7.            Quale sistema di degustazione attuerebbe se fosse  responsabile di una guida vini?

 

 

Mentre ai “giornalisti-guidaioli” i seguenti sei quesiti.

 

 

1.            Credi che il mondo delle guide sia pronto per degustare i vini in maniera palese?

 

2.            Quali controindicazioni, attualmente, credi possano esserci?

 

3.            Quali invece i vantaggi?

 

4.            Saresti disposto a degustare in maniera palese per la guida per cui collabori?

 

5.            Secondo te i produttori come accetterebbero questa diversa impostazione?

 

6.            Pensi che il futuro delle guide vini sia con la degustazione bendata o palese?

 

 

A tutti è stato poi lasciato spazio per considerazioni finali.

 

 

Perché abbiamo fatto questo? Perché crediamo che il mercato delle guide sia maturo per un salto di qualità, che potrebbe anche passare attraverso  l’utilizzo dichiarato di metodi degustativi fino ad ora scarsamente presi in considerazione.

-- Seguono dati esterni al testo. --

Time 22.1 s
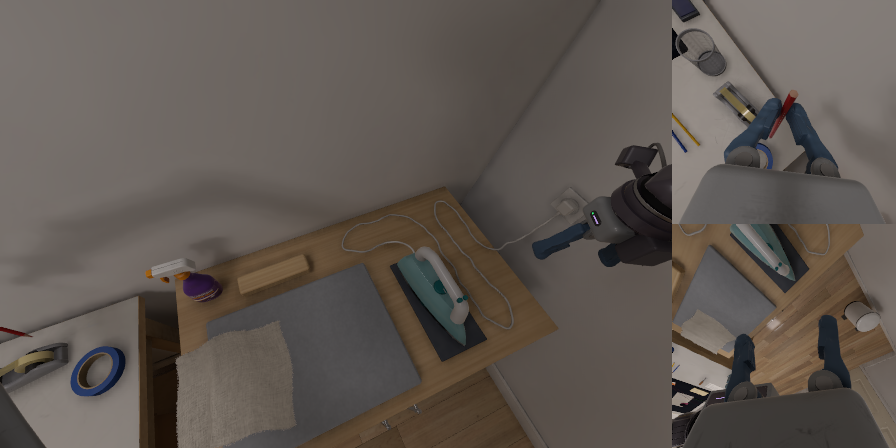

Inoltre crediamo che sia comunque utile discutere su temi che possono sembrare scontati ma in realtà non sono di fare approccio e tantomeno soluzione.        

 

Abbiamo dato a tutti una quindicina di giorni per rispondere e poi, nella seconda metà di aprile, vi faremo conoscere i risultati.

 

Cogliamo l’occasione per chiedere a tutti i produttori ed ai colleghi di sfruttare la possibilità di fare copia-incolla delle loro domande direttamente da questa pagina, per poi rispondere per mail (o direttamente qua sotto) a redazione@winesurf.it.

 

 

 

Carlo Macchi

Sono entrato nel campo (appena seminato) dell’enogastronomia nell’anno di grazia 1987. Ho collaborato con le più importanti guide e riviste italiane del settore e, visto che non c’è limite al peggio, anche con qualcuna estera. Faccio parte di quel gruppo di italiani che non si sente realizzato se non ha scritto qualche libro o non ha creato una nuova guida sui vini. Purtroppo sono andato oltre, essendo stato tra i creatori di una trasmissione televisiva sul vino e sul cibo divenuta sicuramente la causa del fallimento di una nota rete nazionale. Riconosco di capire molto poco di vino, per questo ho partecipato a corsi e master ai quattro angoli del mondo tra cui quello per Master of Wine, naturalmente senza riuscire a superarlo. Winesurf è, da più di dieci anni, l’ultima spiaggia: dopo c’è solo Master Chef.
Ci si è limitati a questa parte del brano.